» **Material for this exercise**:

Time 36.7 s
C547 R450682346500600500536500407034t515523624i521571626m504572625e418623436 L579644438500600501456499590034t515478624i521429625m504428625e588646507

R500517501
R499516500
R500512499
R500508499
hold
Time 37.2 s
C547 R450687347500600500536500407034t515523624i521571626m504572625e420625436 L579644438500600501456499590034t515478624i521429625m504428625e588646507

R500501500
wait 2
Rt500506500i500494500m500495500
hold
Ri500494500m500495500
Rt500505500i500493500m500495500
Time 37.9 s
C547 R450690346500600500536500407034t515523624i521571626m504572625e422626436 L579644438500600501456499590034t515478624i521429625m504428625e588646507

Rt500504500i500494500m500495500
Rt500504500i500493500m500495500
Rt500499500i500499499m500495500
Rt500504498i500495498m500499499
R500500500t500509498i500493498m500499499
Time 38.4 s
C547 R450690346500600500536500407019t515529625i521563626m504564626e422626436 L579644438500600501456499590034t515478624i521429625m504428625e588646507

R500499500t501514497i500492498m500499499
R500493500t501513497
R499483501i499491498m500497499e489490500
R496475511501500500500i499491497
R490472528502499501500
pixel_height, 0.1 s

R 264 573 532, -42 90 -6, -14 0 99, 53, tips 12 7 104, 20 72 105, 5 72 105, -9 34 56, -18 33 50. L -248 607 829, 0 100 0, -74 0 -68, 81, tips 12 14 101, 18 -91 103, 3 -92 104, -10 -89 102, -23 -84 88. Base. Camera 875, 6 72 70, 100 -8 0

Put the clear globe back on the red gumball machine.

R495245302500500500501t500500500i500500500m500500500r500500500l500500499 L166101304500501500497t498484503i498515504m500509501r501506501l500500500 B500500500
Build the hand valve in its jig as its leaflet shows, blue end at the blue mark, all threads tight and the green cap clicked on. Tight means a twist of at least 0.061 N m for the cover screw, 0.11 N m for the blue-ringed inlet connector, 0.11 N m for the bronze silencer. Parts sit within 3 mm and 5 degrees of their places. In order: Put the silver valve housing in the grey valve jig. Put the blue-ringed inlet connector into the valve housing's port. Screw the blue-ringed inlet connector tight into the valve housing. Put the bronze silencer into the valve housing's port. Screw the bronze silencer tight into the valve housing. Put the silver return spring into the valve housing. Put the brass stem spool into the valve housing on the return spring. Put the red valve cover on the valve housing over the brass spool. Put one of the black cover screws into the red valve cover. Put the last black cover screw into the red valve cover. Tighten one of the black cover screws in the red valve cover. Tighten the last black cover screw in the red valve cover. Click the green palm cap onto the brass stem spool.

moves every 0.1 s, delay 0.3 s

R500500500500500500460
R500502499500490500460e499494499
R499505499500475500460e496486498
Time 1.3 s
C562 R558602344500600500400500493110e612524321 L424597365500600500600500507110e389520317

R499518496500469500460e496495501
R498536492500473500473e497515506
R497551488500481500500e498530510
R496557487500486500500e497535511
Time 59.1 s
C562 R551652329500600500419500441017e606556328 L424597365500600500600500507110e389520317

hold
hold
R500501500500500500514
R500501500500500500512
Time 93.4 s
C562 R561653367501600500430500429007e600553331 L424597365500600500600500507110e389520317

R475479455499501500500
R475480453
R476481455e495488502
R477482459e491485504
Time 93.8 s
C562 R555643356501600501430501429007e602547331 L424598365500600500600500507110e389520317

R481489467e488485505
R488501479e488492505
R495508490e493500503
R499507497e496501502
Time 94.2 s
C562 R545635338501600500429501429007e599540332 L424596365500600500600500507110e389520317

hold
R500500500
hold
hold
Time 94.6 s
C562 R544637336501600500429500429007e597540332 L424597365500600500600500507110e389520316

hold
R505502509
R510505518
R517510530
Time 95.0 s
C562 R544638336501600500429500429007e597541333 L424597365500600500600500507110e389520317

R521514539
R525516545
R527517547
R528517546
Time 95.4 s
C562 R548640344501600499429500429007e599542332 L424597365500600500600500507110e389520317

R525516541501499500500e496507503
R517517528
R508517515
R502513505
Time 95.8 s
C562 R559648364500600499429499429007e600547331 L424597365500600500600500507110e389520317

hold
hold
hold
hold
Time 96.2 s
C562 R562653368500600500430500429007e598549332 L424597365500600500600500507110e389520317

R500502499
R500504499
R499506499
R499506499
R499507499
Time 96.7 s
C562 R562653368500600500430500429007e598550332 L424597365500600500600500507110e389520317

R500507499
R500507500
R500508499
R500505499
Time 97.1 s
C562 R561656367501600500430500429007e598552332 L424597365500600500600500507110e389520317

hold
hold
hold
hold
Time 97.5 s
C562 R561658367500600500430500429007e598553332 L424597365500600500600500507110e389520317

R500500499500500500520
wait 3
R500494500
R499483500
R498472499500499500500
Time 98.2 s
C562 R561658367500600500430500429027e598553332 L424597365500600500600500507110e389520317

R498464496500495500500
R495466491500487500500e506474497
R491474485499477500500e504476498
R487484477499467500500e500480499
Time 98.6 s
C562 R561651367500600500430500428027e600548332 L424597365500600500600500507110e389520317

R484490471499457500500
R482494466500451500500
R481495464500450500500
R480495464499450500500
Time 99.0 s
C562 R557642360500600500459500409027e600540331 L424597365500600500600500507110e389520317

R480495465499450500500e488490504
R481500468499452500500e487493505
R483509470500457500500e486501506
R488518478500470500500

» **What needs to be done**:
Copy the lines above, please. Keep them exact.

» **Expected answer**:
Time 36.7 s
C547 R450682346500600500536500407034t515523624i521571626m504572625e418623436 L579644438500600501456499590034t515478624i521429625m504428625e588646507

R500517501
R499516500
R500512499
R500508499
hold
Time 37.2 s
C547 R450687347500600500536500407034t515523624i521571626m504572625e420625436 L579644438500600501456499590034t515478624i521429625m504428625e588646507

R500501500
wait 2
Rt500506500i500494500m500495500
hold
Ri500494500m500495500
Rt500505500i500493500m500495500
Time 37.9 s
C547 R450690346500600500536500407034t515523624i521571626m504572625e422626436 L579644438500600501456499590034t515478624i521429625m504428625e588646507

Rt500504500i500494500m500495500
Rt500504500i500493500m500495500
Rt500499500i500499499m500495500
Rt500504498i500495498m500499499
R500500500t500509498i500493498m500499499
Time 38.4 s
C547 R450690346500600500536500407019t515529625i521563626m504564626e422626436 L579644438500600501456499590034t515478624i521429625m504428625e588646507

R500499500t501514497i500492498m500499499
R500493500t501513497
R499483501i499491498m500497499e489490500
R496475511501500500500i499491497
R490472528502499501500
pixel_height, 0.1 s

R 264 573 532, -42 90 -6, -14 0 99, 53, tips 12 7 104, 20 72 105, 5 72 105, -9 34 56, -18 33 50. L -248 607 829, 0 100 0, -74 0 -68, 81, tips 12 14 101, 18 -91 103, 3 -92 104, -10 -89 102, -23 -84 88. Base. Camera 875, 6 72 70, 100 -8 0

Put the clear globe back on the red gumball machine.

R495245302500500500501t500500500i500500500m500500500r500500500l500500499 L166101304500501500497t498484503i498515504m500509501r501506501l500500500 B500500500
Build the hand valve in its jig as its leaflet shows, blue end at the blue mark, all threads tight and the green cap clicked on. Tight means a twist of at least 0.061 N m for the cover screw, 0.11 N m for the blue-ringed inlet connector, 0.11 N m for the bronze silencer. Parts sit within 3 mm and 5 degrees of their places. In order: Put the silver valve housing in the grey valve jig. Put the blue-ringed inlet connector into the valve housing's port. Screw the blue-ringed inlet connector tight into the valve housing. Put the bronze silencer into the valve housing's port. Screw the bronze silencer tight into the valve housing. Put the silver return spring into the valve housing. Put the brass stem spool into the valve housing on the return spring. Put the red valve cover on the valve housing over the brass spool. Put one of the black cover screws into the red valve cover. Put the last black cover screw into the red valve cover. Tighten one of the black cover screws in the red valve cover. Tighten the last black cover screw in the red valve cover. Click the green palm cap onto the brass stem spool.

moves every 0.1 s, delay 0.3 s

R500500500500500500460
R500502499500490500460e499494499
R499505499500475500460e496486498
Time 1.3 s
C562 R558602344500600500400500493110e612524321 L424597365500600500600500507110e389520317

R499518496500469500460e496495501
R498536492500473500473e497515506
R497551488500481500500e498530510
R496557487500486500500e497535511
Time 59.1 s
C562 R551652329500600500419500441017e606556328 L424597365500600500600500507110e389520317

hold
hold
R500501500500500500514
R500501500500500500512
Time 93.4 s
C562 R561653367501600500430500429007e600553331 L424597365500600500600500507110e389520317

R475479455499501500500
R475480453
R476481455e495488502
R477482459e491485504
Time 93.8 s
C562 R555643356501600501430501429007e602547331 L424598365500600500600500507110e389520317

R481489467e488485505
R488501479e488492505
R495508490e493500503
R499507497e496501502
Time 94.2 s
C562 R545635338501600500429501429007e599540332 L424596365500600500600500507110e389520317

hold
R500500500
hold
hold
Time 94.6 s
C562 R544637336501600500429500429007e597540332 L424597365500600500600500507110e389520316

hold
R505502509
R510505518
R517510530
Time 95.0 s
C562 R544638336501600500429500429007e597541333 L424597365500600500600500507110e389520317

R521514539
R525516545
R527517547
R528517546
Time 95.4 s
C562 R548640344501600499429500429007e599542332 L424597365500600500600500507110e389520317

R525516541501499500500e496507503
R517517528
R508517515
R502513505
Time 95.8 s
C562 R559648364500600499429499429007e600547331 L424597365500600500600500507110e389520317

hold
hold
hold
hold
Time 96.2 s
C562 R562653368500600500430500429007e598549332 L424597365500600500600500507110e389520317

R500502499
R500504499
R499506499
R499506499
R499507499
Time 96.7 s
C562 R562653368500600500430500429007e598550332 L424597365500600500600500507110e389520317

R500507499
R500507500
R500508499
R500505499
Time 97.1 s
C562 R561656367501600500430500429007e598552332 L424597365500600500600500507110e389520317

hold
hold
hold
hold
Time 97.5 s
C562 R561658367500600500430500429007e598553332 L424597365500600500600500507110e389520317

R500500499500500500520
wait 3
R500494500
R499483500
R498472499500499500500
Time 98.2 s
C562 R561658367500600500430500429027e598553332 L424597365500600500600500507110e389520317

R498464496500495500500
R495466491500487500500e506474497
R491474485499477500500e504476498
R487484477499467500500e500480499
Time 98.6 s
C562 R561651367500600500430500428027e600548332 L424597365500600500600500507110e389520317

R484490471499457500500
R482494466500451500500
R481495464500450500500
R480495464499450500500
Time 99.0 s
C562 R557642360500600500459500409027e600540331 L424597365500600500600500507110e389520317

R480495465499450500500e488490504
R481500468499452500500e487493505
R483509470500457500500e486501506
R488518478500470500500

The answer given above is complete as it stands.